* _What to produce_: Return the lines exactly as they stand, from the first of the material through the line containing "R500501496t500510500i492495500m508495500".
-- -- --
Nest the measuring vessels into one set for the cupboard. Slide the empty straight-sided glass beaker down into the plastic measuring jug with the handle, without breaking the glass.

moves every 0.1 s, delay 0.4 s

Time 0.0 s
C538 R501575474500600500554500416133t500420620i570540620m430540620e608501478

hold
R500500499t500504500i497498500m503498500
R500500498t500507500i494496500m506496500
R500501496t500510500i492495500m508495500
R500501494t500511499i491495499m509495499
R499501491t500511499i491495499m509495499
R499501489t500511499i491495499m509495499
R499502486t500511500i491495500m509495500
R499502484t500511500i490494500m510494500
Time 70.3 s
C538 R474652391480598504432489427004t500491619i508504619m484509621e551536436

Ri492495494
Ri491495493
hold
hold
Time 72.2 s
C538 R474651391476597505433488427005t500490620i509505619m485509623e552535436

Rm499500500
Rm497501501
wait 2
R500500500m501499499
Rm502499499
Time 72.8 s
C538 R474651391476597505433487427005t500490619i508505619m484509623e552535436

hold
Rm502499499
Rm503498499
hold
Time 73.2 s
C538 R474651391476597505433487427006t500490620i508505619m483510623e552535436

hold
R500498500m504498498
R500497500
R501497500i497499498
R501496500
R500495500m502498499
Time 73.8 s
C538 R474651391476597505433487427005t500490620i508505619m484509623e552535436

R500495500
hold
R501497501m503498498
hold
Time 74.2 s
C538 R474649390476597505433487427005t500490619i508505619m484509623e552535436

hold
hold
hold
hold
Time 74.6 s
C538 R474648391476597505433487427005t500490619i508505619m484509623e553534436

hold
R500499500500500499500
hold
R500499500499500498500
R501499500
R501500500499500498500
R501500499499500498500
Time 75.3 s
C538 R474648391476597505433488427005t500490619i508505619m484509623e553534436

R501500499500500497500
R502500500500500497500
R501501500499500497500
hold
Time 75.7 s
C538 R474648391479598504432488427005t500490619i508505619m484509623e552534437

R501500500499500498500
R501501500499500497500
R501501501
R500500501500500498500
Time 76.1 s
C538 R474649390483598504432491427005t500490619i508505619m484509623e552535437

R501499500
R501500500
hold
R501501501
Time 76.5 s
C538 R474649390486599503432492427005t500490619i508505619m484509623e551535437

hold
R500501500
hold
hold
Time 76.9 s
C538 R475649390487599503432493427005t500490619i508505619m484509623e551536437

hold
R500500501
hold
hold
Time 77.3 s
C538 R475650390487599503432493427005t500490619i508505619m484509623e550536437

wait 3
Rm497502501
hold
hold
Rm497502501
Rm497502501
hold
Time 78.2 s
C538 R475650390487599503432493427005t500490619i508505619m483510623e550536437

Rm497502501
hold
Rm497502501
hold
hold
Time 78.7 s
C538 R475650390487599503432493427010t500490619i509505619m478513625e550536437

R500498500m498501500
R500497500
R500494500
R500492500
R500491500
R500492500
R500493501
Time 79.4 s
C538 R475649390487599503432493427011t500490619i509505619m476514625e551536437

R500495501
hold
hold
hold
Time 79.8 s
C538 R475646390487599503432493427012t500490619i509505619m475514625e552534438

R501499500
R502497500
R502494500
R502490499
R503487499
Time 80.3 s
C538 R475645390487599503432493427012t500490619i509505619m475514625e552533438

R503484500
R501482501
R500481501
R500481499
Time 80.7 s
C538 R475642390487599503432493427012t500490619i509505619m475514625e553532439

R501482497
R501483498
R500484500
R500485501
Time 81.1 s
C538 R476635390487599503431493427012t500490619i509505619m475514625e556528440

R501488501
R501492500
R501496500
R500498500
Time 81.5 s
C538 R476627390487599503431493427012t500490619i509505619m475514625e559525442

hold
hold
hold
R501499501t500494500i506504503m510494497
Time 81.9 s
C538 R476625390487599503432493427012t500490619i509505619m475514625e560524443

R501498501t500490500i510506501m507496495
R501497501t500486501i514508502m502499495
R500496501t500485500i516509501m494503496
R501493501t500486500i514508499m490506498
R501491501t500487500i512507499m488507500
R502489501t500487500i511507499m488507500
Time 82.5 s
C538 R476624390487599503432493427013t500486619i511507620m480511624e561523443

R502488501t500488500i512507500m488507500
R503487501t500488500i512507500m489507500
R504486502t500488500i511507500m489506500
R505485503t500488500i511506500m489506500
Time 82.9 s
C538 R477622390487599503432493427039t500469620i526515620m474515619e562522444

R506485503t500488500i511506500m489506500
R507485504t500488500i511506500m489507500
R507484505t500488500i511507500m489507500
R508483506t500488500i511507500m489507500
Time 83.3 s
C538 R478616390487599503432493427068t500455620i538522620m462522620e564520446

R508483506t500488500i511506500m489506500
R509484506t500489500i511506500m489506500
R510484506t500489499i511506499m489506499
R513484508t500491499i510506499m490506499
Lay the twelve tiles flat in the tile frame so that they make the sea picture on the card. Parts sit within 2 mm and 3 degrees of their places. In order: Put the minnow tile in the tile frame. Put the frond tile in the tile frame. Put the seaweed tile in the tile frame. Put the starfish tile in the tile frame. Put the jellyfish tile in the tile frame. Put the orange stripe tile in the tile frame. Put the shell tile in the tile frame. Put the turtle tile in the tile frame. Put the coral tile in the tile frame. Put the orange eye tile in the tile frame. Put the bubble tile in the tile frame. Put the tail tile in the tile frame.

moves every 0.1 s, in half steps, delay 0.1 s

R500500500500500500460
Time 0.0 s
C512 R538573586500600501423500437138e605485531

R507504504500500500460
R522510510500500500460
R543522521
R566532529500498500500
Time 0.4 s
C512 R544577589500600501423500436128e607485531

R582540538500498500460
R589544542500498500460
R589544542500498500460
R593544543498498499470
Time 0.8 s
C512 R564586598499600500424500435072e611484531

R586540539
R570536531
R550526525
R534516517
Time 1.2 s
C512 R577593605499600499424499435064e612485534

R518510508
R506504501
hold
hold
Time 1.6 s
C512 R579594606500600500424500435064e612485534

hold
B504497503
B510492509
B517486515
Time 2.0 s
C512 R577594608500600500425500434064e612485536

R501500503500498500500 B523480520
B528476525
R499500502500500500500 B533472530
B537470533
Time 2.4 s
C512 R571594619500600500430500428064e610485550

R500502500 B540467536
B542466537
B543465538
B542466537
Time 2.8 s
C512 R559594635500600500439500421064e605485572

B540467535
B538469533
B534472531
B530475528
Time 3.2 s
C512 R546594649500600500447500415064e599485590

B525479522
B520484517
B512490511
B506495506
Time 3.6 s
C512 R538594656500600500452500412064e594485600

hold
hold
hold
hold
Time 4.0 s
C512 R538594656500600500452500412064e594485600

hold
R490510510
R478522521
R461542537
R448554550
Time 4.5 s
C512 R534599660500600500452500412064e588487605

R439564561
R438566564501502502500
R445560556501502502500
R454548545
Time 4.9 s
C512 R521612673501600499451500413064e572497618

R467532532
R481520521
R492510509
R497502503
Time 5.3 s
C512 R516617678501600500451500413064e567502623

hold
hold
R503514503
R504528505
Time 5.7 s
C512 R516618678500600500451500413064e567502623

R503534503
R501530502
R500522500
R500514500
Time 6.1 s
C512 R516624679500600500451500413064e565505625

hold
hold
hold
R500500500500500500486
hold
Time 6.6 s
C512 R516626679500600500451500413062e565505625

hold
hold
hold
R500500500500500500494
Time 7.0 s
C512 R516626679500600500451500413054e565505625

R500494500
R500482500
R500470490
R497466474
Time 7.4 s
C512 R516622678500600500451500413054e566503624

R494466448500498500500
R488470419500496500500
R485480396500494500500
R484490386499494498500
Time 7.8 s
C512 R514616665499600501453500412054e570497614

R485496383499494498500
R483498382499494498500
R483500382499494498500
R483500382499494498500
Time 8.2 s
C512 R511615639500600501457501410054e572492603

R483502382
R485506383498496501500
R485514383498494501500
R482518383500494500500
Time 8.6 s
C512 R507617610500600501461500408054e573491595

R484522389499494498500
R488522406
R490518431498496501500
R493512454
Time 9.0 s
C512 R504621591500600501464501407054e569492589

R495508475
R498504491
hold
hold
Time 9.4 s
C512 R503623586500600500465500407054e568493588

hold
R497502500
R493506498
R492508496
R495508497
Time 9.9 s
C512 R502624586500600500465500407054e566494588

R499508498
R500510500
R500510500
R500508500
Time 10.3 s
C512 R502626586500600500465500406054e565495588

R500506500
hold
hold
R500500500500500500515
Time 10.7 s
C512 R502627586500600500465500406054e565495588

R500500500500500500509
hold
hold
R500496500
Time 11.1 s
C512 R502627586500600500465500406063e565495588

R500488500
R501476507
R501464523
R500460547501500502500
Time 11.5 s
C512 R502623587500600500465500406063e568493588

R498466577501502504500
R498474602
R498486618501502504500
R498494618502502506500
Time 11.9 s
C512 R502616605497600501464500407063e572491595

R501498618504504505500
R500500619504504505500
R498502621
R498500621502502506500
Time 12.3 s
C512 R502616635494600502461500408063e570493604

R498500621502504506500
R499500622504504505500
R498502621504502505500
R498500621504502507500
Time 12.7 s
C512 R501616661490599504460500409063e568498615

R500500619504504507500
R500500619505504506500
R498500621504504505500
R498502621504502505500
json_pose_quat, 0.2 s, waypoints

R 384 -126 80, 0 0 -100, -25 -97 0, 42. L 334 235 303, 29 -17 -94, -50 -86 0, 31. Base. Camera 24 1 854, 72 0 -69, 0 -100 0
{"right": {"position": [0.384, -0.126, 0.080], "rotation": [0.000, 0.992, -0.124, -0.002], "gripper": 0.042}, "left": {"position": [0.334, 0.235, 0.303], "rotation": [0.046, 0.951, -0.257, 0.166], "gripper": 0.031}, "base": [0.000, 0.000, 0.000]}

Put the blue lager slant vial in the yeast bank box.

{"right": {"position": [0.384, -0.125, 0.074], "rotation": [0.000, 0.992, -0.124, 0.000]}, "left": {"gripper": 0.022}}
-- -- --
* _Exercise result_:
Nest the measuring vessels into one set for the cupboard. Slide the empty straight-sided glass beaker down into the plastic measuring jug with the handle, without breaking the glass.

moves every 0.1 s, delay 0.4 s

Time 0.0 s
C538 R501575474500600500554500416133t500420620i570540620m430540620e608501478

hold
R500500499t500504500i497498500m503498500
R500500498t500507500i494496500m506496500
R500501496t500510500i492495500m508495500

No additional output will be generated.